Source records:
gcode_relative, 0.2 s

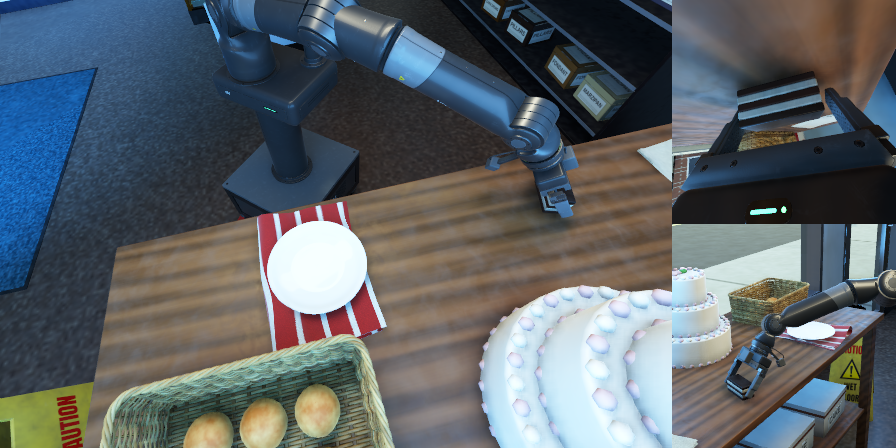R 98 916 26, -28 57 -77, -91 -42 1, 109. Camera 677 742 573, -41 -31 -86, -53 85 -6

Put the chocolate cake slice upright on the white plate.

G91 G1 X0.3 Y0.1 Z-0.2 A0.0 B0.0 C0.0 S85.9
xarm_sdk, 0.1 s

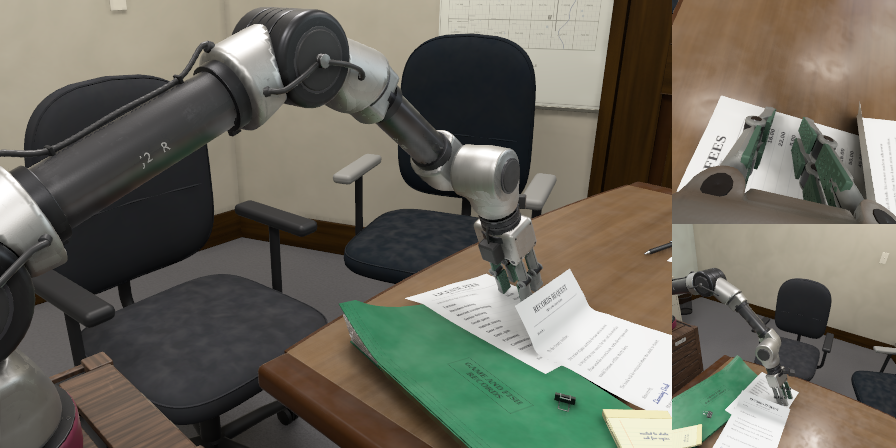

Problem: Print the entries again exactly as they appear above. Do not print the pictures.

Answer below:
gcode_relative, 0.2 s

R 98 916 26, -28 57 -77, -91 -42 1, 109. Camera 677 742 573, -41 -31 -86, -53 85 -6

Put the chocolate cake slice upright on the white plate.

G91 G1 X0.3 Y0.1 Z-0.2 A0.0 B0.0 C0.0 S85.9
xarm_sdk, 0.1 s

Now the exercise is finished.